My feet haven’t touched the ground, and every day has been filled with long hours, and not enough time, and massive confusions and inner doubt about what it is I’m meant to be doing with myself.

(And no breakfast…)

I look around, and I see that mirrored back to me all over the world, whether it’s Brexit in the UK, war in Israel, Mueller in the US.

Even the weather is indecisive and unsettled, with summer following winter following summer again in the space of 4 days.

Crazy days, crazy times.

We are all feeling the pressure right now, we can all pick up that vibe that ‘something big’ is coming down to the planet.

And I haven’t even started cleaning for Pesach yet.

First, I have to get April 8th out of the way, I think, which is when we’ll really see what’s about to come next, and if we managed to ‘sweeten’ it enough.

If you can’t make it to Hevron, at least join in over the internet. There are big things going on spiritually, a big fight is happening in Heaven, over whether the next stage of this whole geula process comes easy or hard.

The enemy is literally massing at the border, spiritually and physically.

And our prayers are the only thing that can get us – and hopefully, the whole of the world – through the next few weeks in one piece.

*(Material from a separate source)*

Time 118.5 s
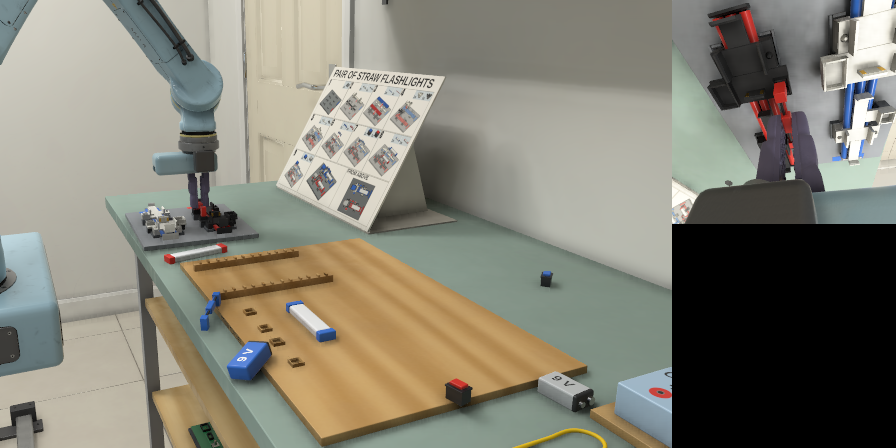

(The prayer gathering in Hevron on the night of April 8th, with Rav Berland, is the thing that is really going to tip the balance between ‘sweet’ or ‘harsh’ over the coming months. Even if you can’t make it in person, you can still participate via life hook-up. I know the tests of emuna are overwhelming at the moment, and the test of believing in our true tzaddikim is harder than ever. But please join in with the gathering for yourself. It’s the best self-defense you can get, at this critical point in time.)

https://ravberland.com/rav-ofer-erez-the-gathering-on-april-8th-is-the-biggest-weapon-we-have/

I have to tell you, when Ori Ansbacher was brutally murdered in the Jerusalem Forest two weeks ago, I found it so upsetting, I kind of blocked it out.

Me and my girls went into shock for a few days, then we all tried to pretend that it was life as usual, because when you live in Jerusalem, and you are a teenage girl yourself, or the mother of one, really what else can you do?

But the fear and anxiety about what had happened still started to seep out, in all sorts of subtle ways.

All of a sudden, I couldn’t sleep easily again if my girls were out by themselves, and I started phoning them up and texting them every five minutes to check on them, which they both really hate.

And who can blame them?! They are 18 and 15 ½! But I’d gotten so nervous again, after what had happened with Ori.

After a couple of weeks of this, I realized I was driving my kids bonkers again, and I have to try and get a grip on the fear again.

God is running the world. God is deciding everything. OK, there is a certain amount of common sense that’s required when raising teens in our world, but ultimately, so many ‘bad’ things can happen in such normal circumstances in the middle of the day.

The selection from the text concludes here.